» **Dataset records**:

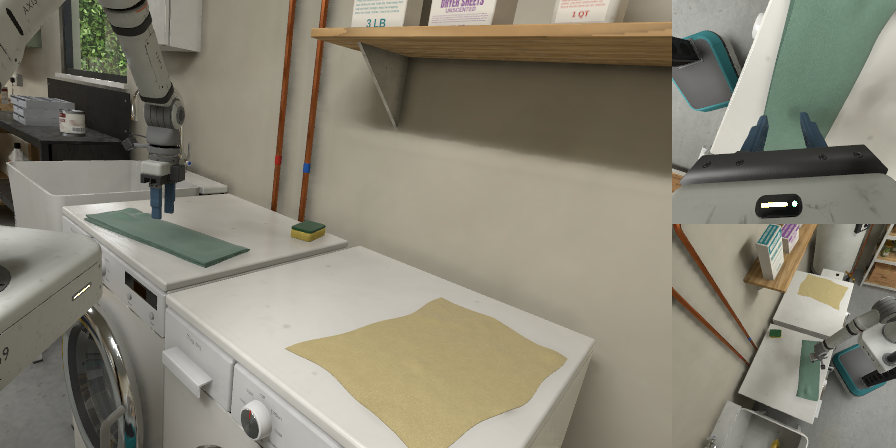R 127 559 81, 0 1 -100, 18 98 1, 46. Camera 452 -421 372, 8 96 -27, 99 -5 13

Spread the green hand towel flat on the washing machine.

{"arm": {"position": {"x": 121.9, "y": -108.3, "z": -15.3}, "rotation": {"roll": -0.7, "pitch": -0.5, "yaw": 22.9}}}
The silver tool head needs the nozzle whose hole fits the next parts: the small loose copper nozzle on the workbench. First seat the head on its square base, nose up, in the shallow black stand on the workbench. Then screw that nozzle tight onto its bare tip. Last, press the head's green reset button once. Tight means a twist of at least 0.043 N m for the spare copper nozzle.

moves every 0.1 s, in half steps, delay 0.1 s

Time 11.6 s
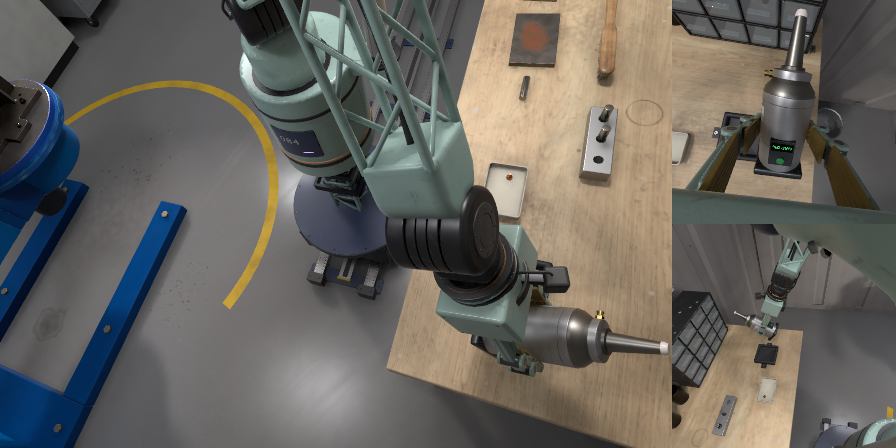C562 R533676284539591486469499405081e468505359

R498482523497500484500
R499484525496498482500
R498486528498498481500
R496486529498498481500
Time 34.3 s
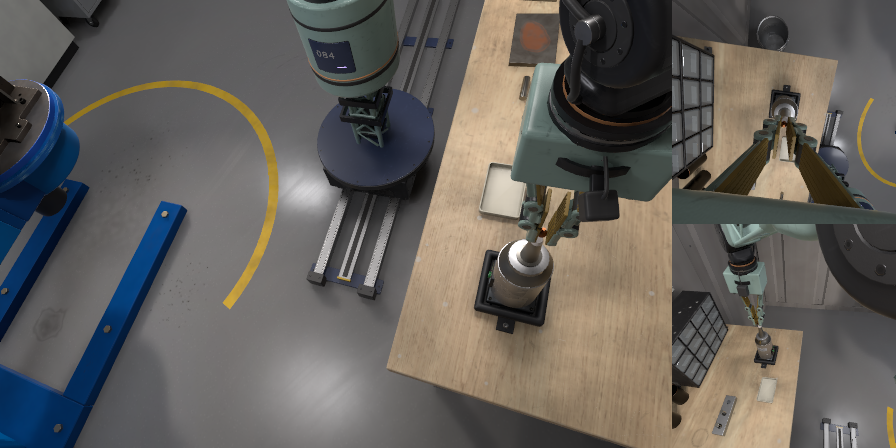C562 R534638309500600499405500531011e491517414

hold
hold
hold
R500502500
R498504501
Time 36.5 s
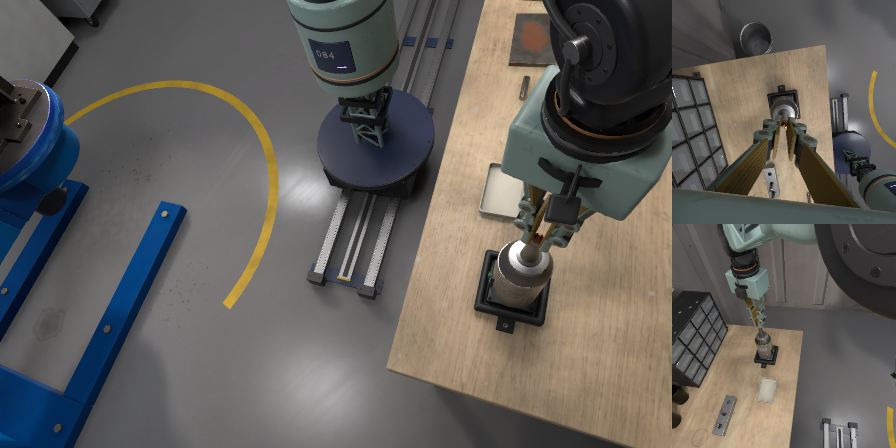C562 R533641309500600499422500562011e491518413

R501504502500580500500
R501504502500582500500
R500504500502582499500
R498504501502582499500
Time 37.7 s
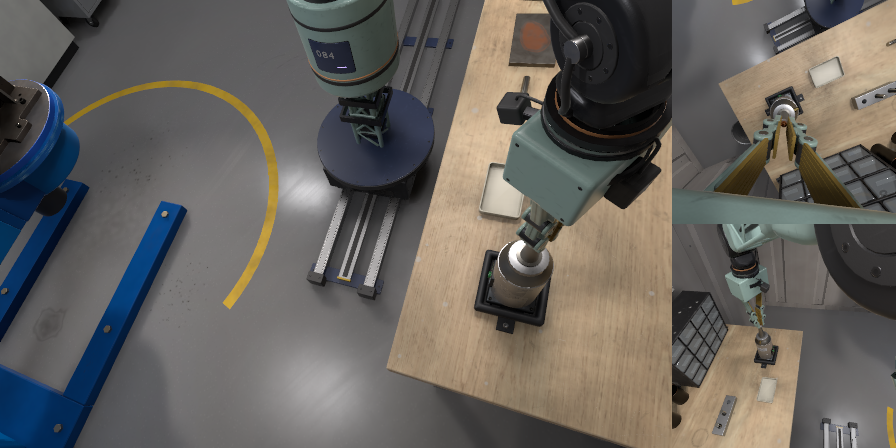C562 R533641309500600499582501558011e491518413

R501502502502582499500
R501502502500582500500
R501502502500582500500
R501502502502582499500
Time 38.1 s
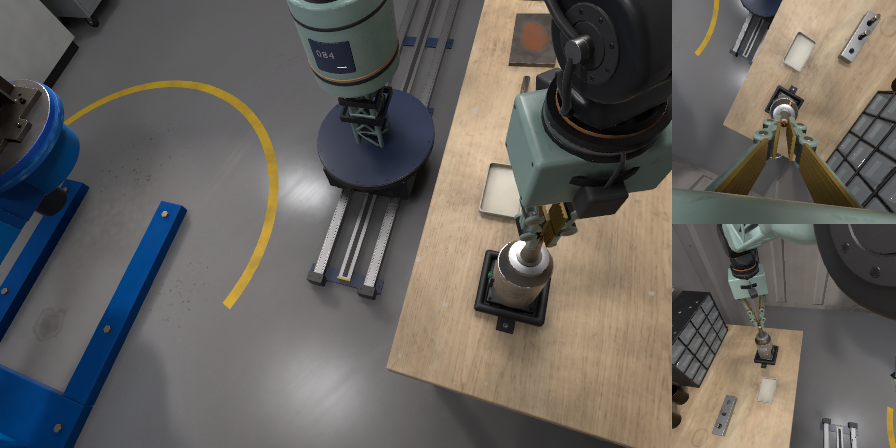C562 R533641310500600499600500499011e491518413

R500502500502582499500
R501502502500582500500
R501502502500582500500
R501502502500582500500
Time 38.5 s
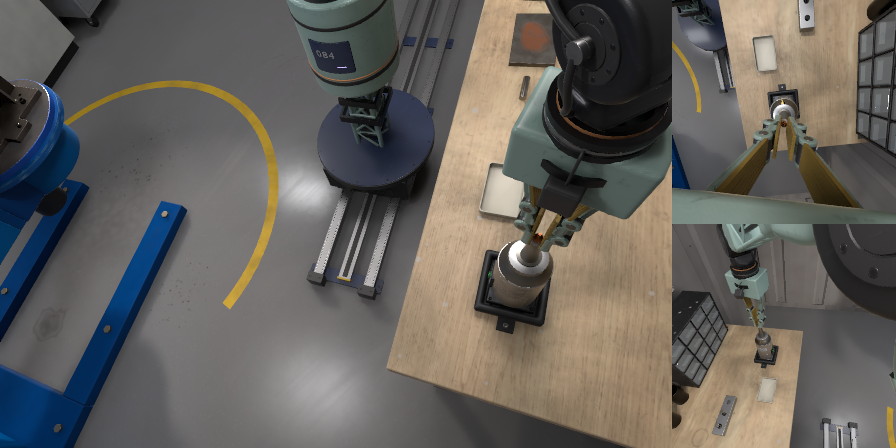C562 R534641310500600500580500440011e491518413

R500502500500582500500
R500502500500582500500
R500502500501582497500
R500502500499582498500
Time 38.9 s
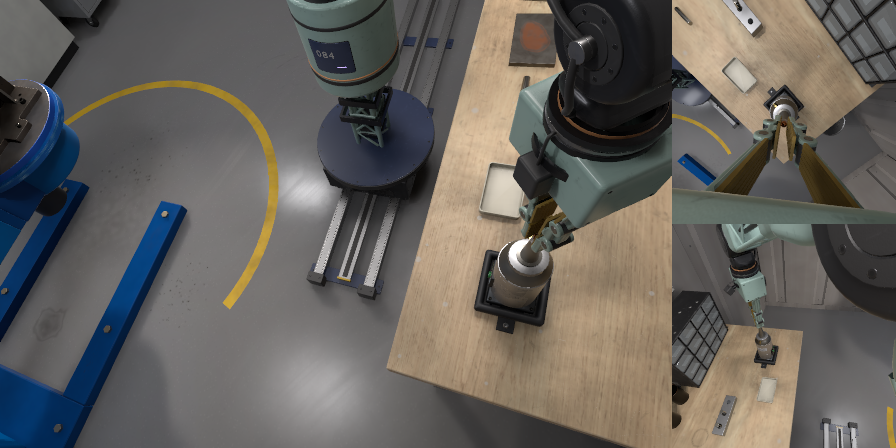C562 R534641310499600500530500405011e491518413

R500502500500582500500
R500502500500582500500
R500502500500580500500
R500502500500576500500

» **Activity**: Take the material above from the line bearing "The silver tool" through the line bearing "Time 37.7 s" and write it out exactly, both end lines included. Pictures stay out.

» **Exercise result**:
The silver tool head needs the nozzle whose hole fits the next parts: the small loose copper nozzle on the workbench. First seat the head on its square base, nose up, in the shallow black stand on the workbench. Then screw that nozzle tight onto its bare tip. Last, press the head's green reset button once. Tight means a twist of at least 0.043 N m for the spare copper nozzle.

moves every 0.1 s, in half steps, delay 0.1 s

Time 11.6 s
C562 R533676284539591486469499405081e468505359

R498482523497500484500
R499484525496498482500
R498486528498498481500
R496486529498498481500
Time 34.3 s
C562 R534638309500600499405500531011e491517414

hold
hold
hold
R500502500
R498504501
Time 36.5 s
C562 R533641309500600499422500562011e491518413

R501504502500580500500
R501504502500582500500
R500504500502582499500
R498504501502582499500
Time 37.7 s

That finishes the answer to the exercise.